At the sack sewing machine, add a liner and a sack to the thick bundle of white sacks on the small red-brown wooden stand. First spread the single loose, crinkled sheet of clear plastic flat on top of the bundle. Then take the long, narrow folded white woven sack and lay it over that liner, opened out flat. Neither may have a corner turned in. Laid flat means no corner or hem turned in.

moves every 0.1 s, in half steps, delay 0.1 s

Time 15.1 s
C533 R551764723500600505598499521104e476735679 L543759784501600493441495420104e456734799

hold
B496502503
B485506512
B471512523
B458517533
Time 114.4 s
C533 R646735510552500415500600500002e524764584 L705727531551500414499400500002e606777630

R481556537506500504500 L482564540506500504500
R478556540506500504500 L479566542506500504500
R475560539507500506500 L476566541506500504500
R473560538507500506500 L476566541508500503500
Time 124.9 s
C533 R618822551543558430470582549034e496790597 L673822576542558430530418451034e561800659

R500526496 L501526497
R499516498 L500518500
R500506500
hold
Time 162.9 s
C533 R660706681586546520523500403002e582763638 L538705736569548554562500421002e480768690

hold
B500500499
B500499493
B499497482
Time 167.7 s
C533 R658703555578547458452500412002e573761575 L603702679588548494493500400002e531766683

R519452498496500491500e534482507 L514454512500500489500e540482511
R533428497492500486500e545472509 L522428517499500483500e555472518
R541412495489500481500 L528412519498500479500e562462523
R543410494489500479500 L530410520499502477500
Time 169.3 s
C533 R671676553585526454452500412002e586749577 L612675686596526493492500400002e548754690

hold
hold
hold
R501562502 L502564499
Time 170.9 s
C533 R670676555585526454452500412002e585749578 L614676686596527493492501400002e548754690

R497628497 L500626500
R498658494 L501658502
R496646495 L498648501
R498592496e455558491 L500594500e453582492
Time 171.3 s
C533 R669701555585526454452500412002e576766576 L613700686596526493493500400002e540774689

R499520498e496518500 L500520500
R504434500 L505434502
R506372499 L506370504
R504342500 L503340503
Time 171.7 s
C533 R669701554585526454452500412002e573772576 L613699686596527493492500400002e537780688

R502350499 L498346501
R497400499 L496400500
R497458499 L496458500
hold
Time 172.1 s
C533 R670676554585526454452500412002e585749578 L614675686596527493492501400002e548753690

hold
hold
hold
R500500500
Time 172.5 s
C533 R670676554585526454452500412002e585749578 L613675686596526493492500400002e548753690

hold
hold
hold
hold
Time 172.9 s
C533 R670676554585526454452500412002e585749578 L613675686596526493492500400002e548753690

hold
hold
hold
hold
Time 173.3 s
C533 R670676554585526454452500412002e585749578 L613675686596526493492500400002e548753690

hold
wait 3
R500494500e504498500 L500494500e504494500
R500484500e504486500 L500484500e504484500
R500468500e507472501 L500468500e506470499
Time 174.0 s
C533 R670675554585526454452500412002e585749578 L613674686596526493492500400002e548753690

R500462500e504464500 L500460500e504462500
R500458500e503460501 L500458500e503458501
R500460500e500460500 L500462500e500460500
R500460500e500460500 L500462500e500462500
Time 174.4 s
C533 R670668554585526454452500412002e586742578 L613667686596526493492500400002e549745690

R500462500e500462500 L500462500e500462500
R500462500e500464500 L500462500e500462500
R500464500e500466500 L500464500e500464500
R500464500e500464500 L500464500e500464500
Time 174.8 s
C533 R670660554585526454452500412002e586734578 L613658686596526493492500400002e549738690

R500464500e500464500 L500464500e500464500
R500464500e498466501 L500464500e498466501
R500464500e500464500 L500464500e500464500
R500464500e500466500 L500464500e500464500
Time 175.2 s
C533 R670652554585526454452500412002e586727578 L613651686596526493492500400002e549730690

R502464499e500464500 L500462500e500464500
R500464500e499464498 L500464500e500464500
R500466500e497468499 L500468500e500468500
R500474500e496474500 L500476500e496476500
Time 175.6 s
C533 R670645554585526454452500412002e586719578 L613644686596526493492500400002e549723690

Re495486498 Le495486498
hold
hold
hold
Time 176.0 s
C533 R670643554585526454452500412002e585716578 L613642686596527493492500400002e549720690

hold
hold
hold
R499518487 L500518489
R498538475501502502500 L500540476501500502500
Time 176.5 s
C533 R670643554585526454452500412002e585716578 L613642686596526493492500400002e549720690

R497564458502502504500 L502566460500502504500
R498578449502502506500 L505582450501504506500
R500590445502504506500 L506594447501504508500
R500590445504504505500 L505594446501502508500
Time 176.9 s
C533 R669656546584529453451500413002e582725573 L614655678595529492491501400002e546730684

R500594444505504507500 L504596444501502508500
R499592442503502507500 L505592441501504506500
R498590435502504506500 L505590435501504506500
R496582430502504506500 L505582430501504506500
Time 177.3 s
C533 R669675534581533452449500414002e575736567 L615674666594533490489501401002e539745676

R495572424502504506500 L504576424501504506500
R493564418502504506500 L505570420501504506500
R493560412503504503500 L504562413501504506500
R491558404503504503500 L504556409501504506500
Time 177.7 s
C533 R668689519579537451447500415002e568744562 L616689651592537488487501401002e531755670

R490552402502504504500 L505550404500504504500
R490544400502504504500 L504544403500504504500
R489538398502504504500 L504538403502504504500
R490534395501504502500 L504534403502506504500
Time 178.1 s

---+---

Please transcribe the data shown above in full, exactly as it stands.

At the sack sewing machine, add a liner and a sack to the thick bundle of white sacks on the small red-brown wooden stand. First spread the single loose, crinkled sheet of clear plastic flat on top of the bundle. Then take the long, narrow folded white woven sack and lay it over that liner, opened out flat. Neither may have a corner turned in. Laid flat means no corner or hem turned in.

moves every 0.1 s, in half steps, delay 0.1 s

Time 15.1 s
C533 R551764723500600505598499521104e476735679 L543759784501600493441495420104e456734799

hold
B496502503
B485506512
B471512523
B458517533
Time 114.4 s
C533 R646735510552500415500600500002e524764584 L705727531551500414499400500002e606777630

R481556537506500504500 L482564540506500504500
R478556540506500504500 L479566542506500504500
R475560539507500506500 L476566541506500504500
R473560538507500506500 L476566541508500503500
Time 124.9 s
C533 R618822551543558430470582549034e496790597 L673822576542558430530418451034e561800659

R500526496 L501526497
R499516498 L500518500
R500506500
hold
Time 162.9 s
C533 R660706681586546520523500403002e582763638 L538705736569548554562500421002e480768690

hold
B500500499
B500499493
B499497482
Time 167.7 s
C533 R658703555578547458452500412002e573761575 L603702679588548494493500400002e531766683

R519452498496500491500e534482507 L514454512500500489500e540482511
R533428497492500486500e545472509 L522428517499500483500e555472518
R541412495489500481500 L528412519498500479500e562462523
R543410494489500479500 L530410520499502477500
Time 169.3 s
C533 R671676553585526454452500412002e586749577 L612675686596526493492500400002e548754690

hold
hold
hold
R501562502 L502564499
Time 170.9 s
C533 R670676555585526454452500412002e585749578 L614676686596527493492501400002e548754690

R497628497 L500626500
R498658494 L501658502
R496646495 L498648501
R498592496e455558491 L500594500e453582492
Time 171.3 s
C533 R669701555585526454452500412002e576766576 L613700686596526493493500400002e540774689

R499520498e496518500 L500520500
R504434500 L505434502
R506372499 L506370504
R504342500 L503340503
Time 171.7 s
C533 R669701554585526454452500412002e573772576 L613699686596527493492500400002e537780688

R502350499 L498346501
R497400499 L496400500
R497458499 L496458500
hold
Time 172.1 s
C533 R670676554585526454452500412002e585749578 L614675686596527493492501400002e548753690

hold
hold
hold
R500500500
Time 172.5 s
C533 R670676554585526454452500412002e585749578 L613675686596526493492500400002e548753690

hold
hold
hold
hold
Time 172.9 s
C533 R670676554585526454452500412002e585749578 L613675686596526493492500400002e548753690

hold
hold
hold
hold
Time 173.3 s
C533 R670676554585526454452500412002e585749578 L613675686596526493492500400002e548753690

hold
wait 3
R500494500e504498500 L500494500e504494500
R500484500e504486500 L500484500e504484500
R500468500e507472501 L500468500e506470499
Time 174.0 s
C533 R670675554585526454452500412002e585749578 L613674686596526493492500400002e548753690

R500462500e504464500 L500460500e504462500
R500458500e503460501 L500458500e503458501
R500460500e500460500 L500462500e500460500
R500460500e500460500 L500462500e500462500
Time 174.4 s
C533 R670668554585526454452500412002e586742578 L613667686596526493492500400002e549745690

R500462500e500462500 L500462500e500462500
R500462500e500464500 L500462500e500462500
R500464500e500466500 L500464500e500464500
R500464500e500464500 L500464500e500464500
Time 174.8 s
C533 R670660554585526454452500412002e586734578 L613658686596526493492500400002e549738690

R500464500e500464500 L500464500e500464500
R500464500e498466501 L500464500e498466501
R500464500e500464500 L500464500e500464500
R500464500e500466500 L500464500e500464500
Time 175.2 s
C533 R670652554585526454452500412002e586727578 L613651686596526493492500400002e549730690

R502464499e500464500 L500462500e500464500
R500464500e499464498 L500464500e500464500
R500466500e497468499 L500468500e500468500
R500474500e496474500 L500476500e496476500
Time 175.6 s
C533 R670645554585526454452500412002e586719578 L613644686596526493492500400002e549723690

Re495486498 Le495486498
hold
hold
hold
Time 176.0 s
C533 R670643554585526454452500412002e585716578 L613642686596527493492500400002e549720690

hold
hold
hold
R499518487 L500518489
R498538475501502502500 L500540476501500502500
Time 176.5 s
C533 R670643554585526454452500412002e585716578 L613642686596526493492500400002e549720690

R497564458502502504500 L502566460500502504500
R498578449502502506500 L505582450501504506500
R500590445502504506500 L506594447501504508500
R500590445504504505500 L505594446501502508500
Time 176.9 s
C533 R669656546584529453451500413002e582725573 L614655678595529492491501400002e546730684

R500594444505504507500 L504596444501502508500
R499592442503502507500 L505592441501504506500
R498590435502504506500 L505590435501504506500
R496582430502504506500 L505582430501504506500
Time 177.3 s
C533 R669675534581533452449500414002e575736567 L615674666594533490489501401002e539745676

R495572424502504506500 L504576424501504506500
R493564418502504506500 L505570420501504506500
R493560412503504503500 L504562413501504506500
R491558404503504503500 L504556409501504506500
Time 177.7 s
C533 R668689519579537451447500415002e568744562 L616689651592537488487501401002e531755670

R490552402502504504500 L505550404500504504500
R490544400502504504500 L504544403500504504500
R489538398502504504500 L504538403502504504500
R490534395501504502500 L504534403502506504500
Time 178.1 s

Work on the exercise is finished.